Blue Bell Creameries Tries to Get in Front of a Crisis

When an organization is hit with a crisis, the response will often determine how long the crisis will last, in terms of negative media coverage, as well as any long-term erosion in brand reputation or lead revenue.

That’s why PR execs need to keep a close eye on how the crisis now engulfing Blue Bell Creameries plays out. On Monday the company announced that it is voluntarily recalling all of its ice cream products, because of listeria concerns, following a succession of smaller recalls.

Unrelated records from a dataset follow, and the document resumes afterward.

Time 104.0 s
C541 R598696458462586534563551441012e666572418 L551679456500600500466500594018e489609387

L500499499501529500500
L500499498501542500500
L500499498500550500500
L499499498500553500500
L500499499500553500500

Blue Bell realized its initial assumption that the bacteria was isolated to one machine in one room was “wrong,” after an additional half gallon of contaminated ice cream was found in its Brenham, Texas facility, according to a statement from Paul Kruse, the company’s president-CEO.

Blue Bell is trying to get in front of the crisis, which, considering the severity of the situation, may cause further damage to the 108-year-old brand. In a little more than a month, three deaths and several illnesses in Kansas and possibly Texas have been linked to the company’s products.

For communicators, the major takeaway from Blue Bell’s initial response is that however fast PR attacks a problem, it’s probably not fast enough.

In a digital age, the window for responding to a crisis keeps getting smaller.

“When there’s a recall and somebody does something quickly and when they handle it properly, we forgive it,” Phil Lempert, food industry analyst for SupermarketGuru.com, told The New York Times. “When it’s the entire product line or the entire company, people are very concerned.”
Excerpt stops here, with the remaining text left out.